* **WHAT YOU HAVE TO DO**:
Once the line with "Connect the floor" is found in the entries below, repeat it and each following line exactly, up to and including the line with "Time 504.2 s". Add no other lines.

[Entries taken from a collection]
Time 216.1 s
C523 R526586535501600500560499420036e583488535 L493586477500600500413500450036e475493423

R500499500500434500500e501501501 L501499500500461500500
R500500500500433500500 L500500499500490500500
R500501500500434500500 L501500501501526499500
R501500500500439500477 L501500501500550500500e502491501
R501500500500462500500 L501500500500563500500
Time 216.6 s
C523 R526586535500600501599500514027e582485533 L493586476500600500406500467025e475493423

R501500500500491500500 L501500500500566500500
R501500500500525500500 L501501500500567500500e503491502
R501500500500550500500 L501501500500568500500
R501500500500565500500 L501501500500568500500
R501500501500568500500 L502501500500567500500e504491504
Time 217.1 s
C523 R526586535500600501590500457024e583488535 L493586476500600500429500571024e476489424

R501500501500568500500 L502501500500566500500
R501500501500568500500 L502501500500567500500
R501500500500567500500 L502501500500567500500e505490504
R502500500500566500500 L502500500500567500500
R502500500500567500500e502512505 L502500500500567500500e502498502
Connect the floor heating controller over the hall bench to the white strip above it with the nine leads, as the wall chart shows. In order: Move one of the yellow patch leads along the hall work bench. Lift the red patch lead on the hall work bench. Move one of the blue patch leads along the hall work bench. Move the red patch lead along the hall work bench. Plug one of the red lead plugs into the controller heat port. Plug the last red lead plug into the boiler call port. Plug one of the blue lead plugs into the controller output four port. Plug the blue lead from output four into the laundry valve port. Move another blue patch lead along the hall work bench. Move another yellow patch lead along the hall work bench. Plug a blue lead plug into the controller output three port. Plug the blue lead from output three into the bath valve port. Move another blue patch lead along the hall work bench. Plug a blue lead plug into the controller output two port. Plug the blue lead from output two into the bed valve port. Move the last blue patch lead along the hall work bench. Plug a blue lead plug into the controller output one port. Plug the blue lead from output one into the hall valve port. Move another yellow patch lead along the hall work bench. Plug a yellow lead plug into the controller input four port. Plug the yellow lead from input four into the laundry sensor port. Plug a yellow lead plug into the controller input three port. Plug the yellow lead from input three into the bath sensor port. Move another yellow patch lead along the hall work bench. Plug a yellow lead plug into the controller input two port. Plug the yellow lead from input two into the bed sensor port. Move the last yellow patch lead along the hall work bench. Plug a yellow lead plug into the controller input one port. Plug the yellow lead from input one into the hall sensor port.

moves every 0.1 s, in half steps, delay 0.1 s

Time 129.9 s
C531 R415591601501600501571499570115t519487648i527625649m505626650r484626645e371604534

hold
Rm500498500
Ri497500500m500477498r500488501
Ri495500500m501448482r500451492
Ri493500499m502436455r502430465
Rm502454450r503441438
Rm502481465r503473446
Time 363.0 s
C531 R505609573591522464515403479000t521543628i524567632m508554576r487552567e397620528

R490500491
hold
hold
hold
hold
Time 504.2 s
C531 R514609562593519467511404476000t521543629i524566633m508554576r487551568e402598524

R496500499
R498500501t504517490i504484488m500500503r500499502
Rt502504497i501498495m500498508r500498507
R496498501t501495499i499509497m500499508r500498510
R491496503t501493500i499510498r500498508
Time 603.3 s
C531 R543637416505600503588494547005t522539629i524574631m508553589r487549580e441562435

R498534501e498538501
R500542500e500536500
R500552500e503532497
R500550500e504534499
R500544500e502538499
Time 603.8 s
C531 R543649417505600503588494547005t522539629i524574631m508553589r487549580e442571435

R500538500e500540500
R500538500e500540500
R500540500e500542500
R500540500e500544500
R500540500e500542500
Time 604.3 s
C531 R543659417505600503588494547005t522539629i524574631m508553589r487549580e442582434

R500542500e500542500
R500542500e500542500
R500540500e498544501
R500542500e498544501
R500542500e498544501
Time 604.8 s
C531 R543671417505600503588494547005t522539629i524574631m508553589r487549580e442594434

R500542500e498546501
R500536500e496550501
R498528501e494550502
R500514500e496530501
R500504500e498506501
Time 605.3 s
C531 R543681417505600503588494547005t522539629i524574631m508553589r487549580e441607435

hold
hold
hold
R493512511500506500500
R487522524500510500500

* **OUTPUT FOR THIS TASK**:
Connect the floor heating controller over the hall bench to the white strip above it with the nine leads, as the wall chart shows. In order: Move one of the yellow patch leads along the hall work bench. Lift the red patch lead on the hall work bench. Move one of the blue patch leads along the hall work bench. Move the red patch lead along the hall work bench. Plug one of the red lead plugs into the controller heat port. Plug the last red lead plug into the boiler call port. Plug one of the blue lead plugs into the controller output four port. Plug the blue lead from output four into the laundry valve port. Move another blue patch lead along the hall work bench. Move another yellow patch lead along the hall work bench. Plug a blue lead plug into the controller output three port. Plug the blue lead from output three into the bath valve port. Move another blue patch lead along the hall work bench. Plug a blue lead plug into the controller output two port. Plug the blue lead from output two into the bed valve port. Move the last blue patch lead along the hall work bench. Plug a blue lead plug into the controller output one port. Plug the blue lead from output one into the hall valve port. Move another yellow patch lead along the hall work bench. Plug a yellow lead plug into the controller input four port. Plug the yellow lead from input four into the laundry sensor port. Plug a yellow lead plug into the controller input three port. Plug the yellow lead from input three into the bath sensor port. Move another yellow patch lead along the hall work bench. Plug a yellow lead plug into the controller input two port. Plug the yellow lead from input two into the bed sensor port. Move the last yellow patch lead along the hall work bench. Plug a yellow lead plug into the controller input one port. Plug the yellow lead from input one into the hall sensor port.

moves every 0.1 s, in half steps, delay 0.1 s

Time 129.9 s
C531 R415591601501600501571499570115t519487648i527625649m505626650r484626645e371604534

hold
Rm500498500
Ri497500500m500477498r500488501
Ri495500500m501448482r500451492
Ri493500499m502436455r502430465
Rm502454450r503441438
Rm502481465r503473446
Time 363.0 s
C531 R505609573591522464515403479000t521543628i524567632m508554576r487552567e397620528

R490500491
hold
hold
hold
hold
Time 504.2 s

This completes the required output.